Apologies and the law

Tonal differences aside, Ora and Szajer’s statements bear one thing in common: both state they accept the consequences of their actions.

This was almost certainly prompted by both parties being caught red-handed by the police.

Yet many apologies are never made out of fear of legal liability, and those that are made often avoid any admission of guilt. And as such they can easily end up as tokenistic.

As it happens, John Howell MP also introduced a private members bill to the House of Commons this week that ‘allows an apology to be given that is genuinely and sincerely meant without creating a legal liability that would run into millions of pounds.’

The policy driver, Howell states, is that ‘apologies can often unlock disputes and lead to settlements without recourse to formal legal action’.

This is a commendable initiative. An apology is already a statutory, professional and legal requirement in cases of NHS clinical negligence.

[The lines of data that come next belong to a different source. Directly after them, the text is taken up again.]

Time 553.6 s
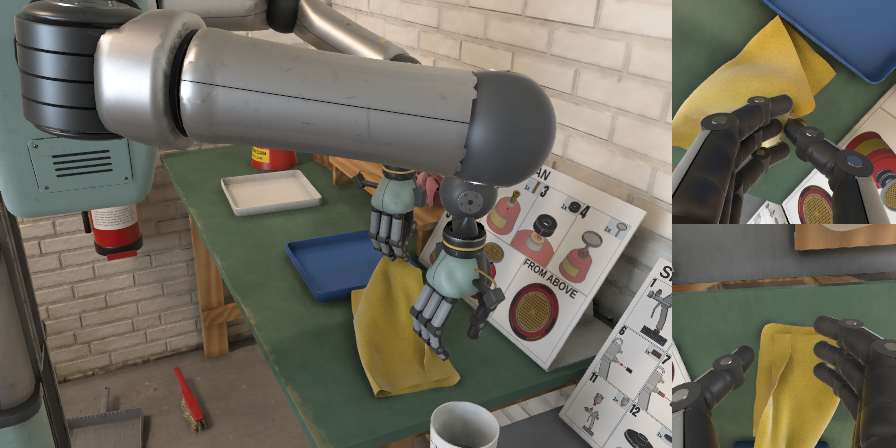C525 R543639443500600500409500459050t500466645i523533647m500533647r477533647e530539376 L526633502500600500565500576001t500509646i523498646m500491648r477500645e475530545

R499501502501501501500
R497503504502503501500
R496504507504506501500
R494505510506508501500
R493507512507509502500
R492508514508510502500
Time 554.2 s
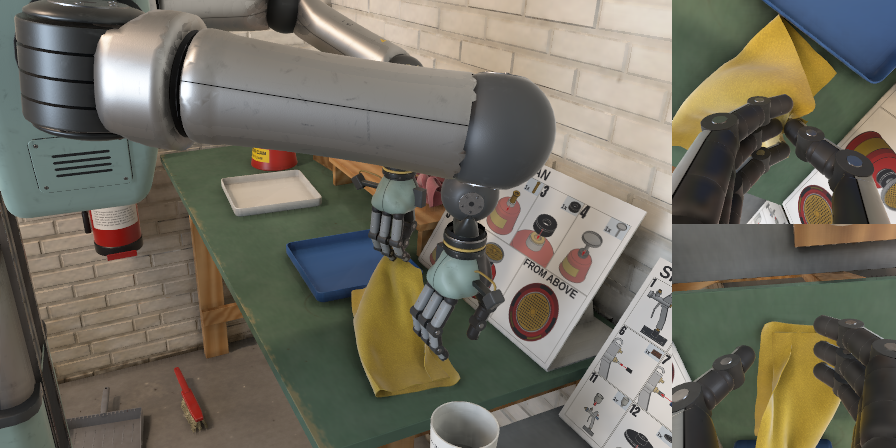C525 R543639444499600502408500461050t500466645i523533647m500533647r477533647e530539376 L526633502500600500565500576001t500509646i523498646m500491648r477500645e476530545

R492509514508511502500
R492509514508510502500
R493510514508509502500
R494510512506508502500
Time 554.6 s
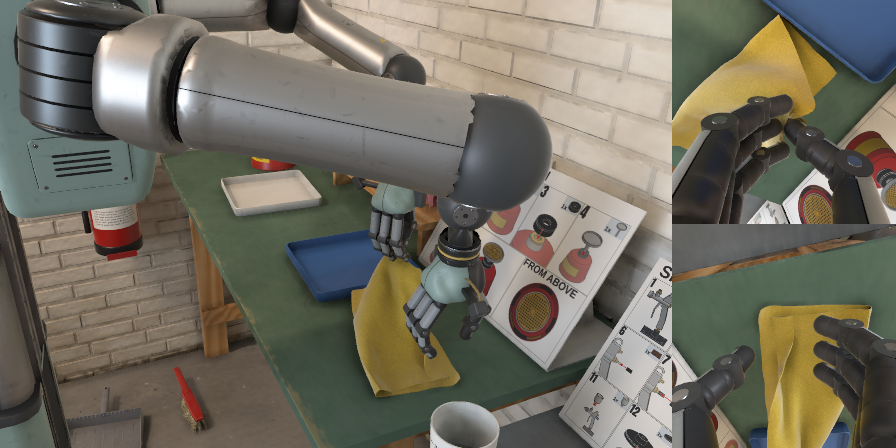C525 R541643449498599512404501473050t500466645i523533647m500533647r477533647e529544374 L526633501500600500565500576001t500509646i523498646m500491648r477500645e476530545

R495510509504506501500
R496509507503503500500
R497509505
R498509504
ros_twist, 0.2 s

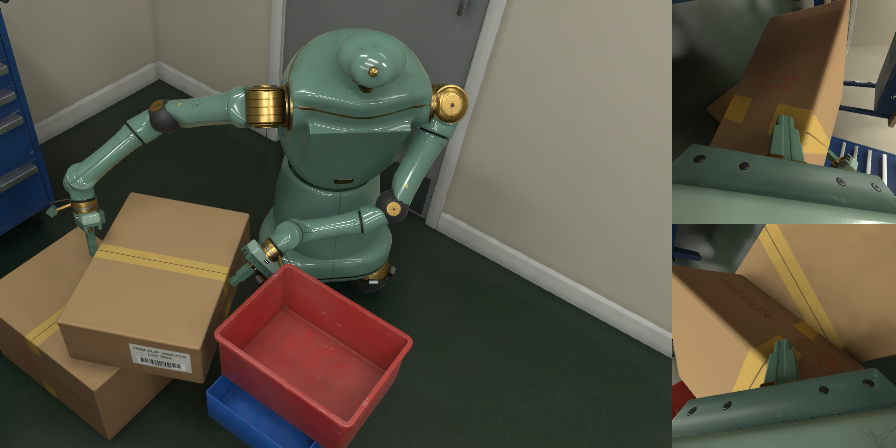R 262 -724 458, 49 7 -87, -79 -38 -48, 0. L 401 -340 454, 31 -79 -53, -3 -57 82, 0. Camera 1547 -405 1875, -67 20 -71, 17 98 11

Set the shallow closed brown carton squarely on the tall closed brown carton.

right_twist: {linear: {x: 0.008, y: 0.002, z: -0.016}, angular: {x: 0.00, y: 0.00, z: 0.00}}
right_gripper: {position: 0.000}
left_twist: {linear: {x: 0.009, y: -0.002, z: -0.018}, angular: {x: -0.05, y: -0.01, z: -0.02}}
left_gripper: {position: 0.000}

And as Howell points out, apology laws already exist in multiple US states, Australia, Canada and elsewhere.

Howells’ recommended solution is less litigation and more arbitration and mediation. Again, the prospect of less media intrusion, lower legal fees and less pressure on our overloaded courts of justice seems eminently sensible.

Appreciate who you’re apologising to

All this is well and good in a commercial context in which big money is at stake. But it doesn’t much help ordinary individuals who are left to the mercy of the crowd and, in Ora and Szajer’s case, the mercy of the police.

To date, Rita Ora has escaped a fine, though the restaurant faces a police investigation. Szajer, on the other hand, has resigned as an MEP and been forced to leave his political party.

Neither apology appears likely to sway the police one way or the other, but it may help sway the general public and others, who are arguably their principal audiences.

While Rita Ora may have made a stupid mistake, her apology has won her at least one new fan. Meantime, Joszef Szajer is licking his wounds.

John Howell’s bill will have its second reading in March 2021. A more constructive and less legalistic environment in which an apology can be made freely and meaningfully is surely in most people’s interests.

UPDATE: It has emerged that Rita Ora has broken lockdown rules a second time, triggering a second apology.